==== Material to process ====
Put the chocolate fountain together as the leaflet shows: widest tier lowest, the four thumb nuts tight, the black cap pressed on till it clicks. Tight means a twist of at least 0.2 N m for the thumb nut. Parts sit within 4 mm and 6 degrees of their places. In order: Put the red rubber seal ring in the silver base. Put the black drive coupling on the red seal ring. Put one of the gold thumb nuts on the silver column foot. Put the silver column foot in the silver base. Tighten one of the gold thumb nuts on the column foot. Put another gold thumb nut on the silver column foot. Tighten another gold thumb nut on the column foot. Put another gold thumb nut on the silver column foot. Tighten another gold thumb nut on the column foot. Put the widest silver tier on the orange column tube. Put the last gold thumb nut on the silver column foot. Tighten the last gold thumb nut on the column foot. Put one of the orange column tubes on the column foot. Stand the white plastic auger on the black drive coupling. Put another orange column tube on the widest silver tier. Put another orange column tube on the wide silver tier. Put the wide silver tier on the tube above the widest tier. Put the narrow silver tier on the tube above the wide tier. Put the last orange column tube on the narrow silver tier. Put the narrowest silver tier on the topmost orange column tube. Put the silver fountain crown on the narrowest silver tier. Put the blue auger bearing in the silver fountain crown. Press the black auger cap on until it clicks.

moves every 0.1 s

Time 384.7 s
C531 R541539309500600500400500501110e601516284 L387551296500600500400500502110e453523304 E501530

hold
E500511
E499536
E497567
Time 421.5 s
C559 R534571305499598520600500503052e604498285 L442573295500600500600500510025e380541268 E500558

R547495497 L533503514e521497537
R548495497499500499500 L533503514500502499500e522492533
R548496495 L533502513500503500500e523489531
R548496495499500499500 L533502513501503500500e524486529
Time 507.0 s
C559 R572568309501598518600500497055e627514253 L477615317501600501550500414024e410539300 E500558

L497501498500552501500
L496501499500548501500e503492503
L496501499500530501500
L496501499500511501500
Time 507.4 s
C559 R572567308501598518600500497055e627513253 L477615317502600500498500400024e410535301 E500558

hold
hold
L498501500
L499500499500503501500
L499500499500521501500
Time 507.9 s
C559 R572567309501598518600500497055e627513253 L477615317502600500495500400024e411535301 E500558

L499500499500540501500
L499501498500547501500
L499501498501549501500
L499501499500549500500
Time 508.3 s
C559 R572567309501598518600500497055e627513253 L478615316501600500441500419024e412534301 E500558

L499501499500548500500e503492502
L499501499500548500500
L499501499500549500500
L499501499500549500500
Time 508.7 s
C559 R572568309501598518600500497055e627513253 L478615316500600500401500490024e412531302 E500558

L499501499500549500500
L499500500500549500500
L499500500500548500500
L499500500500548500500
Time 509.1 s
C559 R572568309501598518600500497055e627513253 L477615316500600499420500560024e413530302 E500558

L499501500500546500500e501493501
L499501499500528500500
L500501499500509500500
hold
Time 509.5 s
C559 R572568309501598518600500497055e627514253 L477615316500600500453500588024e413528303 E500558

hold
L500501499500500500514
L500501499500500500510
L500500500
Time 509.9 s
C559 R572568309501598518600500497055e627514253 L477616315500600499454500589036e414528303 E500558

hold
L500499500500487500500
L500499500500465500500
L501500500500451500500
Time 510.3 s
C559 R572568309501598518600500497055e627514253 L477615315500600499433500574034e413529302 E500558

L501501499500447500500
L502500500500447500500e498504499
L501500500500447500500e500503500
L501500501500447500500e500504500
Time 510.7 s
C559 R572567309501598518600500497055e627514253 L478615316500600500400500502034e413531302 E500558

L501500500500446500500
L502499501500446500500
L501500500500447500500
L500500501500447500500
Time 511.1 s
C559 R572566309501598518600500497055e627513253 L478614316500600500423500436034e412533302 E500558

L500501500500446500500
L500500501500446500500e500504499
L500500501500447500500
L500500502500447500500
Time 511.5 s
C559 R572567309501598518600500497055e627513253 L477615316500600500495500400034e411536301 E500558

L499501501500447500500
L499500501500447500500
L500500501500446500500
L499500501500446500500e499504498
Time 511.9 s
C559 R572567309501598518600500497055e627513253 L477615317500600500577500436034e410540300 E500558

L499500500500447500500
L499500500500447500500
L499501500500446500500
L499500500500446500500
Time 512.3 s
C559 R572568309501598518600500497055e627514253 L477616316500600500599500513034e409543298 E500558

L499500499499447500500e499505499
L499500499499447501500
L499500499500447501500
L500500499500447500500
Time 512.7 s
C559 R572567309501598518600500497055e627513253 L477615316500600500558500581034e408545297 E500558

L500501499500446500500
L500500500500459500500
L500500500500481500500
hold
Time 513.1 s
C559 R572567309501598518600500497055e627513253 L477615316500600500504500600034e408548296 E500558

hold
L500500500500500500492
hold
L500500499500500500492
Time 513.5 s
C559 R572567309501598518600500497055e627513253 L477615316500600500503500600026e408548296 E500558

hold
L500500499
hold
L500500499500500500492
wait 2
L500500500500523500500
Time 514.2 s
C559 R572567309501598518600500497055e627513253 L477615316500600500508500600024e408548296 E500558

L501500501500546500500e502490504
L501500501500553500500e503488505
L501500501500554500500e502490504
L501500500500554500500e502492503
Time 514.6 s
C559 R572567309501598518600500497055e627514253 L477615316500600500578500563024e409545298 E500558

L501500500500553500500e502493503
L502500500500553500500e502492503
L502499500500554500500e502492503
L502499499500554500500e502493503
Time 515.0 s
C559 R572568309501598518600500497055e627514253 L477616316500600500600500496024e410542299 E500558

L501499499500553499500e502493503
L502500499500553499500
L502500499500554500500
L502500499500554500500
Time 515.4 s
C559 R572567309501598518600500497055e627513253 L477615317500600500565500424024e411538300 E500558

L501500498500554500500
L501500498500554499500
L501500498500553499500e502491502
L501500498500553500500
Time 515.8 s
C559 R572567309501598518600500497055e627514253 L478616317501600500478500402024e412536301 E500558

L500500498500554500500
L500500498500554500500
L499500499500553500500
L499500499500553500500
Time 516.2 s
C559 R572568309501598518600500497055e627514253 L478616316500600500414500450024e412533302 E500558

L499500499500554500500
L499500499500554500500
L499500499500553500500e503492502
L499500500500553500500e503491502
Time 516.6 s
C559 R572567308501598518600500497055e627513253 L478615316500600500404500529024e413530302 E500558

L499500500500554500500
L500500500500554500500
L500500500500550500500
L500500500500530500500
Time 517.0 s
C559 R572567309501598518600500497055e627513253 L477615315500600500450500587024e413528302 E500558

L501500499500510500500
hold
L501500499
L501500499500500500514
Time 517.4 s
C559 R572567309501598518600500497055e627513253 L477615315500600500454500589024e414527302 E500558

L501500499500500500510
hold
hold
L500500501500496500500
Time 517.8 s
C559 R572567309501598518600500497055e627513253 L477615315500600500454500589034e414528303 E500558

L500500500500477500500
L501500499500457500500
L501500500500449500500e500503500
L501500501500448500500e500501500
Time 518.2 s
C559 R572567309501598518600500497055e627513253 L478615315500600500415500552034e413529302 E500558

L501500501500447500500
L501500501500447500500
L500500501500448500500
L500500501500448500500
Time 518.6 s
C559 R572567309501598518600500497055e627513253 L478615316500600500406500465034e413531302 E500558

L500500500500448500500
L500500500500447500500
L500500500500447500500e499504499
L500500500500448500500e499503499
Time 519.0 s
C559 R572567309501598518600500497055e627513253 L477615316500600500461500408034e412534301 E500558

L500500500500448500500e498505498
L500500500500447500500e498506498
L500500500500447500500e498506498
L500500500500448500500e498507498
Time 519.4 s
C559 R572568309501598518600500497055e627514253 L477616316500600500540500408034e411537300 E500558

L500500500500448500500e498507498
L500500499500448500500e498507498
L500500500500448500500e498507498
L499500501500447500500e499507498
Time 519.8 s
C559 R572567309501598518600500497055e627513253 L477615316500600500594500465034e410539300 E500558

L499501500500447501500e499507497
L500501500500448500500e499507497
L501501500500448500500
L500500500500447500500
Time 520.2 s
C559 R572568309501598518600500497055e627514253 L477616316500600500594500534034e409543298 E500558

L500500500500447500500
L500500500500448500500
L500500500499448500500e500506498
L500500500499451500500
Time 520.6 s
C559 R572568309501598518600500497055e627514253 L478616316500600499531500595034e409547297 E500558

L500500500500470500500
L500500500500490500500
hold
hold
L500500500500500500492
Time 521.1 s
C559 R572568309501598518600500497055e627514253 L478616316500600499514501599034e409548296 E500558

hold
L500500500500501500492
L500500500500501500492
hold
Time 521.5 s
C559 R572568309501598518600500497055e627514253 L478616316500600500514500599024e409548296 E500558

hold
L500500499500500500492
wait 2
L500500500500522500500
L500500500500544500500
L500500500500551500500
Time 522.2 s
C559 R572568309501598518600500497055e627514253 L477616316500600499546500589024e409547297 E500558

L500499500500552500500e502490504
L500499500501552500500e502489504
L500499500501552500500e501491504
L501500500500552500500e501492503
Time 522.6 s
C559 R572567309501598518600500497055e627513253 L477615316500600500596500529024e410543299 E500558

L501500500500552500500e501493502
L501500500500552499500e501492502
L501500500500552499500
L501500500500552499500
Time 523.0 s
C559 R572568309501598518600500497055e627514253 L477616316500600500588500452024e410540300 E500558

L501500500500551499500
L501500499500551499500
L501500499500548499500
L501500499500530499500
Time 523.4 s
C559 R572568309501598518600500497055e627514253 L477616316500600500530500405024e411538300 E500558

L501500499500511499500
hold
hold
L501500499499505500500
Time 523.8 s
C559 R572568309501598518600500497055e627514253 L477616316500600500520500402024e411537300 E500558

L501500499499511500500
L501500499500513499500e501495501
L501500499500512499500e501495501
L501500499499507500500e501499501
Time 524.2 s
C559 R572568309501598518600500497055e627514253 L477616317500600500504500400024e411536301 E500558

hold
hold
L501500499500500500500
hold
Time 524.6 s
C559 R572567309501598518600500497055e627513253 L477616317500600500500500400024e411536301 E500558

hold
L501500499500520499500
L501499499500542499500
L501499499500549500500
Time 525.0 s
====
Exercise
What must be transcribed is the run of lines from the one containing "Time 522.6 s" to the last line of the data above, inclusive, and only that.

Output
Time 522.6 s
C559 R572567309501598518600500497055e627513253 L477615316500600500596500529024e410543299 E500558

L501500500500552500500e501493502
L501500500500552499500e501492502
L501500500500552499500
L501500500500552499500
Time 523.0 s
C559 R572568309501598518600500497055e627514253 L477616316500600500588500452024e410540300 E500558

L501500500500551499500
L501500499500551499500
L501500499500548499500
L501500499500530499500
Time 523.4 s
C559 R572568309501598518600500497055e627514253 L477616316500600500530500405024e411538300 E500558

L501500499500511499500
hold
hold
L501500499499505500500
Time 523.8 s
C559 R572568309501598518600500497055e627514253 L477616316500600500520500402024e411537300 E500558

L501500499499511500500
L501500499500513499500e501495501
L501500499500512499500e501495501
L501500499499507500500e501499501
Time 524.2 s
C559 R572568309501598518600500497055e627514253 L477616317500600500504500400024e411536301 E500558

hold
hold
L501500499500500500500
hold
Time 524.6 s
C559 R572567309501598518600500497055e627513253 L477616317500600500500500400024e411536301 E500558

hold
L501500499500520499500
L501499499500542499500
L501499499500549500500
Time 525.0 s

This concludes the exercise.